EU LEVANTEI e levei a Viola de volta para o berço e a coloquei lá. Ela me pediu para trazer alguma coisa, mas eu não consegui entender o que.


- Ceitonas - Phoebe disse - Azeitonas. Ela está louca por azeitonas agora. Ela quer comer azeitonas o tempo todo. Ela apertou o botão do elevador quando a Jeannette saiu esta tarde e fez o Pete abrir uma lata de azeitonas pra ela.


- Ceitonas - a Viola falou - Traz ceitonas, Holdie.


- Tá bom - eu disse.


- Com o vermelhinho dentro - Viola disse.


Eu falei tá bom, mandei ela dormir e a cobri direitinho, aí comecei a voltar pra onde a Phoebe estava, mas parei tão de repente que quase doeu. Ouvi eles chegando.


- São eles! - Phoebe sussurrou – Tô escutando voz do papai!


Eu fiz que sim com a cabeça e fui andando em direção à porta. Tirei o chapéu.


- Holdie! - Phoebe sussurrou pra mim - Diz pra eles como você se sente com essa história toda. E que você vai se comportar melhor na próxima vez!

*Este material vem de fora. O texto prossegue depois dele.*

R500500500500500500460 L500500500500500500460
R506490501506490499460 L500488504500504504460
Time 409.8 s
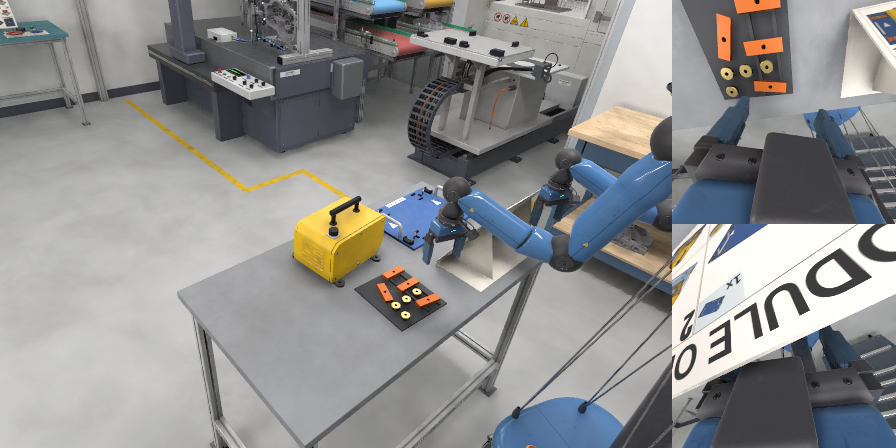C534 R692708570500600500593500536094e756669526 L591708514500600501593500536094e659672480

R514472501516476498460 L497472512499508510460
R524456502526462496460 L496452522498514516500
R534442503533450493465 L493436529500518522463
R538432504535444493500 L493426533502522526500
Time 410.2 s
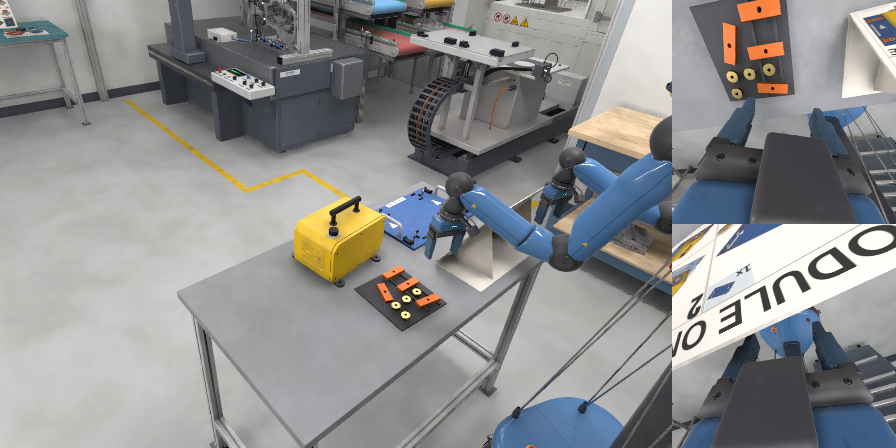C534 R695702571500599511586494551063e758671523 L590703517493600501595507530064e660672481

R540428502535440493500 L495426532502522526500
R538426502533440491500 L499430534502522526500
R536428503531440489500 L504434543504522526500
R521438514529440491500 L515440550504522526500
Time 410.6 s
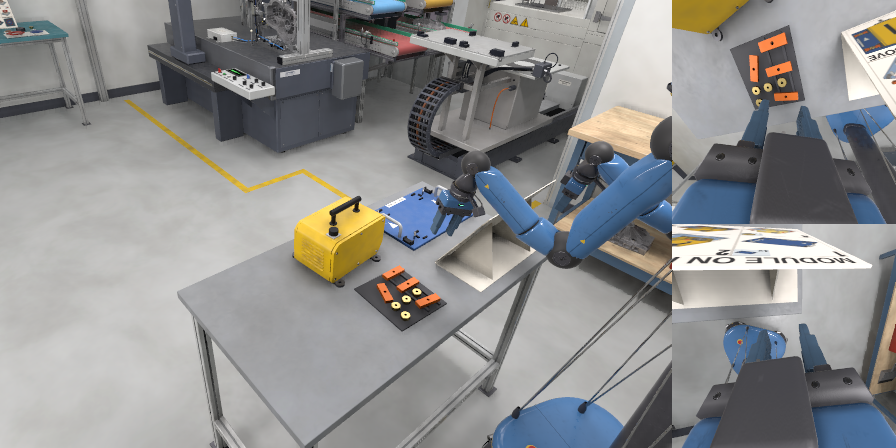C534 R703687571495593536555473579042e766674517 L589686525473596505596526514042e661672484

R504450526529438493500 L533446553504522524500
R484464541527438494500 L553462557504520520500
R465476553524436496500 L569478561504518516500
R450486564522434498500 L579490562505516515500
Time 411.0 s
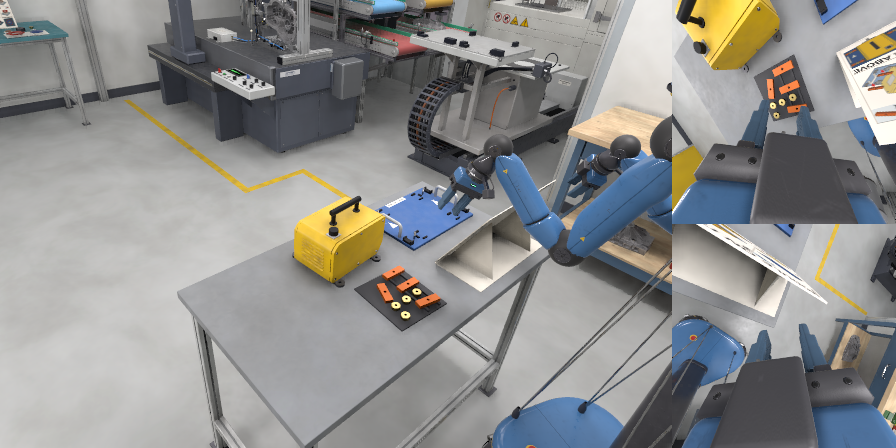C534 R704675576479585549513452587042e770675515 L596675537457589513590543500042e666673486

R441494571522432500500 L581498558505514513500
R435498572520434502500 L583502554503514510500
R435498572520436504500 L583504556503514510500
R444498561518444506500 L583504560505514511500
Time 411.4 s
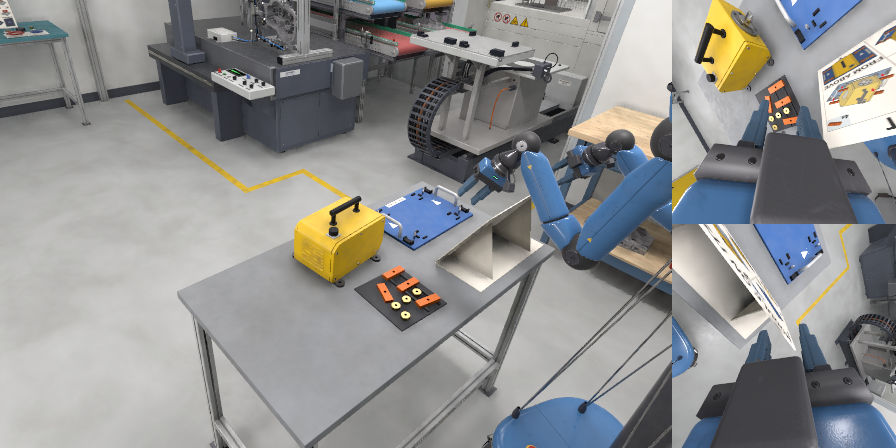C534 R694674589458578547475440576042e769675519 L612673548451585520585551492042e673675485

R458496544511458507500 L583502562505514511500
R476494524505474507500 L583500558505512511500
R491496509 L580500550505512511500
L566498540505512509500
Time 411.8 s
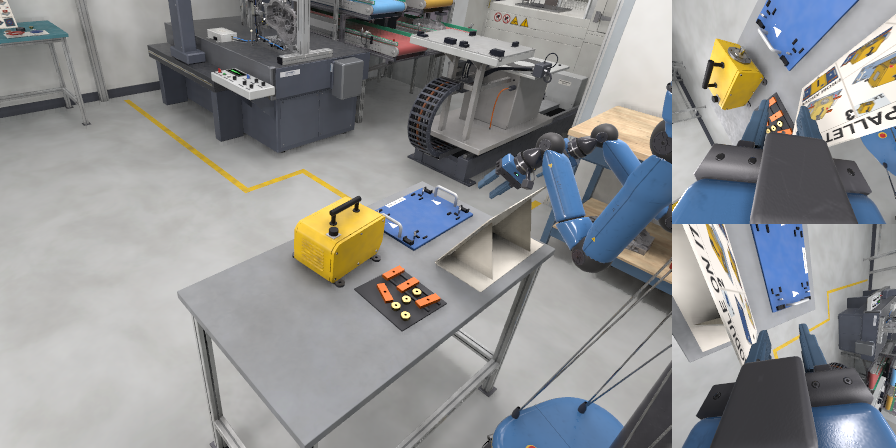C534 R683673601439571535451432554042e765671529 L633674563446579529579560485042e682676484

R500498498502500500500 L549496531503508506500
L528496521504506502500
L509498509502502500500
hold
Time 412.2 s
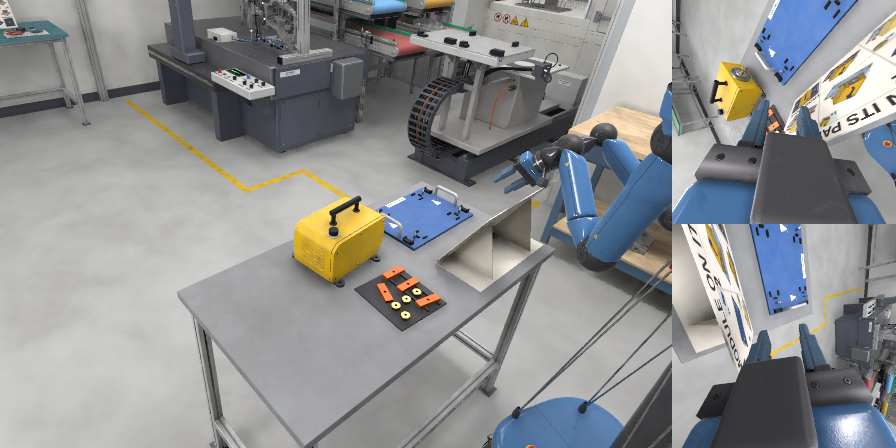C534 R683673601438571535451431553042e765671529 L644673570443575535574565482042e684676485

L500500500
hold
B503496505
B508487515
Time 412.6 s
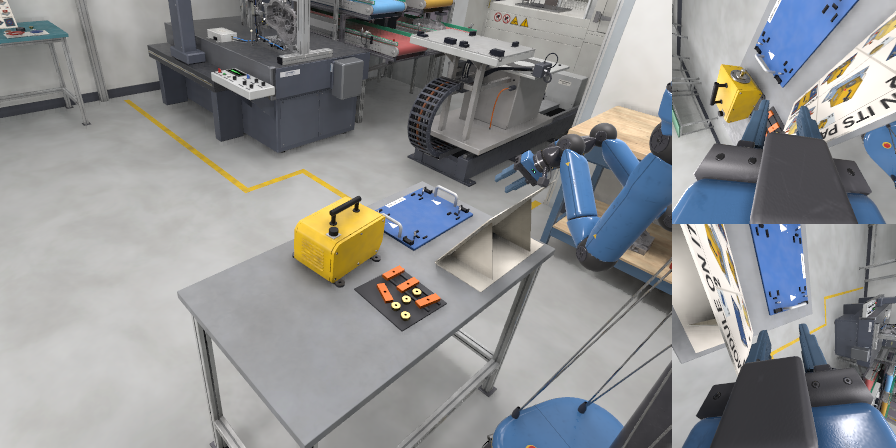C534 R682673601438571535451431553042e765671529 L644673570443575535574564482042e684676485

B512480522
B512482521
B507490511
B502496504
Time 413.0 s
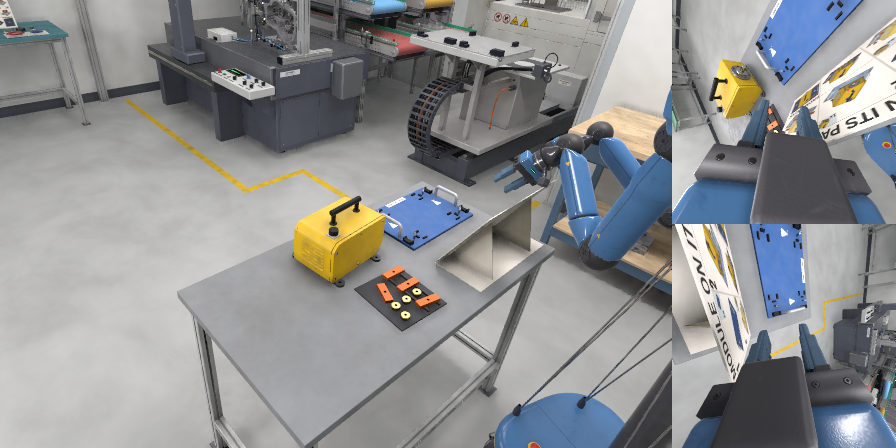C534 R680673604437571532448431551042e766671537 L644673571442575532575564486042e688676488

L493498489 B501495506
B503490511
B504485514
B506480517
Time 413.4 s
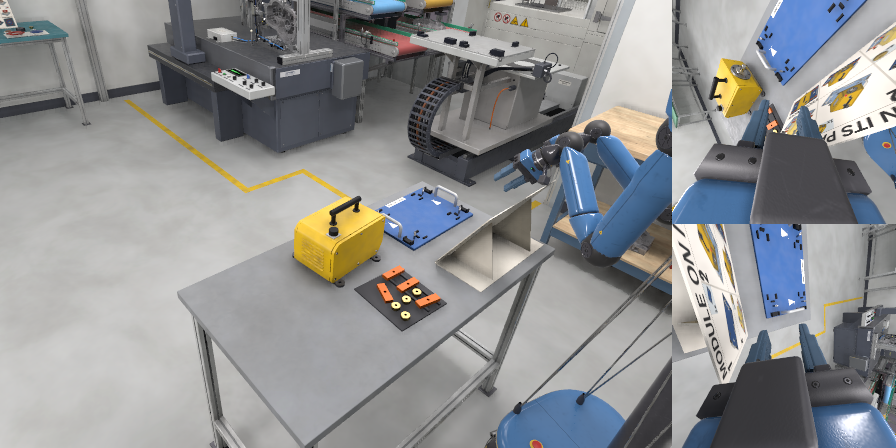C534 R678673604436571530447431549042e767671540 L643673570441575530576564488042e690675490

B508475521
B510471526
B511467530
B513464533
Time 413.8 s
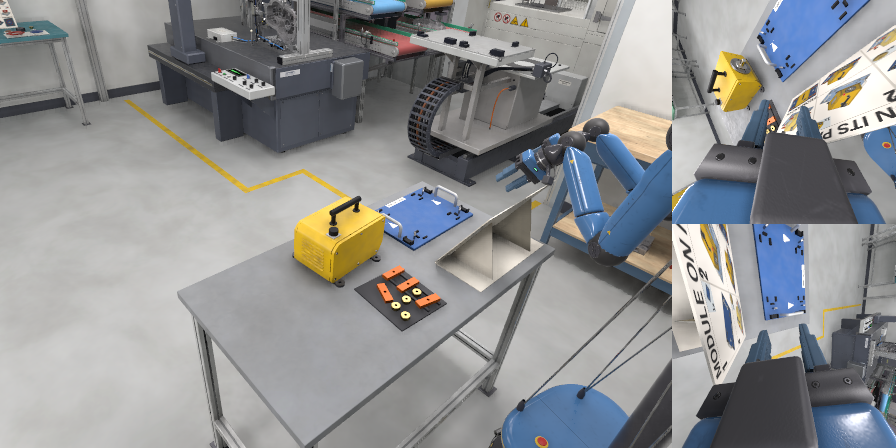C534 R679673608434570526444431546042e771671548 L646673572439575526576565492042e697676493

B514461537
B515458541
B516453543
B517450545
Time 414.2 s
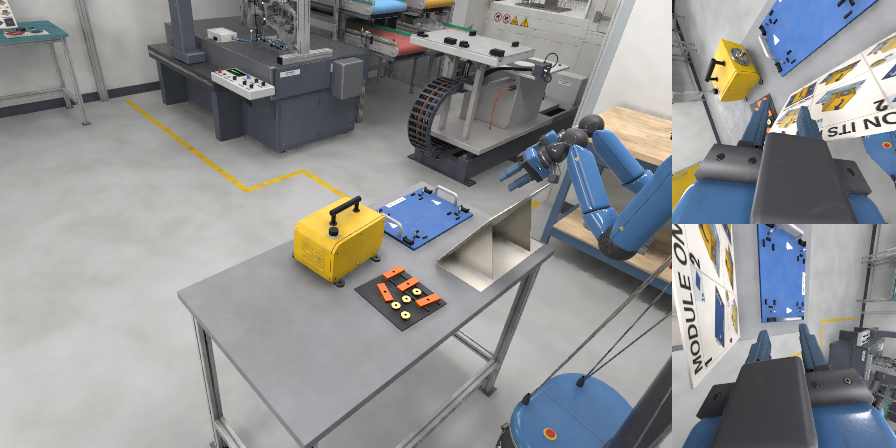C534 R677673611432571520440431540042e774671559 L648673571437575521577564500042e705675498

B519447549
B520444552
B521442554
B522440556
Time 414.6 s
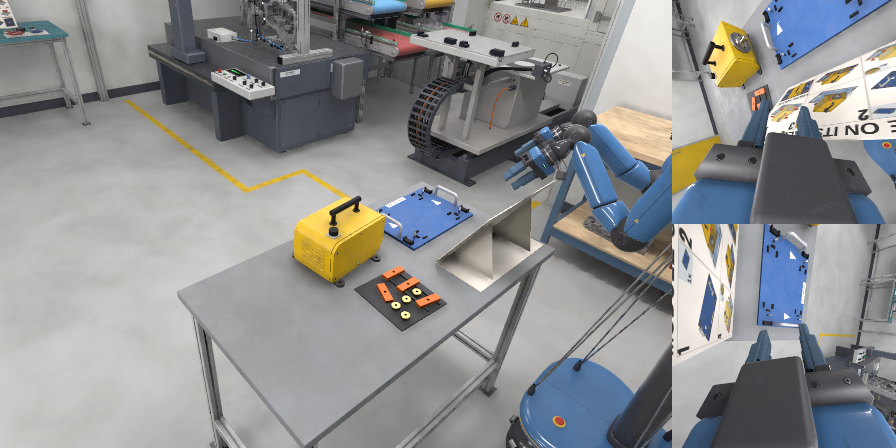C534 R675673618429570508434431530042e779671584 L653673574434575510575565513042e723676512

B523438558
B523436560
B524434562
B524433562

Eu só concordei com a cabeça.


- Volta! - Phoebe disse - Eu vou ficar acordada!


Eu saí e fechei a porta. Queria ter pendurado o meu casaco e guardado as malas num lugar melhor. Sabia que eles iam me dizer o quanto o casaco tinha custado caro e como as pessoas tropeçam nas malas e quebram o pescoço.


Quando terminaram de acabar comigo, voltei para o quarto das crianças. Phoebe estava dormindo, e eu fiquei olhando ela por um tempo. Menininha bacana essa daí. Aí fui até o berço da Viola. Levantei o cobertor dela e coloquei o tal do pato Donald lá dentro com ela; depois peguei umas azeitonas que eu estava segurando na mão esquerda e coloquei uma por uma em fila ao longo da grade do berço dela. Uma delas caiu no chão. Eu peguei, mas tava toda empoeirada, então coloquei no bolso do casaco. Então saí do quarto.


Fui para o meu próprio quarto, liguei o rádio, mas estava quebrado, pra variar. Então fui para a cama.


Fiquei deitado por um tempo, acordado, me sentindo um verdadeiro lixo. Eu sabia que todo mundo estava certo e eu estava errado. Sabia que não ia ser um daqueles caras bem-sucedidos, que nunca ia ser igual ao Edward Gonzales ou ao Theodore Fisher ou ao Lawrence Meyer. Eu sabia que dessa vez, quando meu pai falou que eu ia trabalhar naquele escritório, ele estava falando sério, que eu não ia voltar para a escola nunca mais, que eu não ia gostar de trabalhar em escritório e todo aquele papo de pai. Comecei a me perguntar de novo para onde os patos do Central Park iam quando a lagoa congelava, e, finalmente, dormi.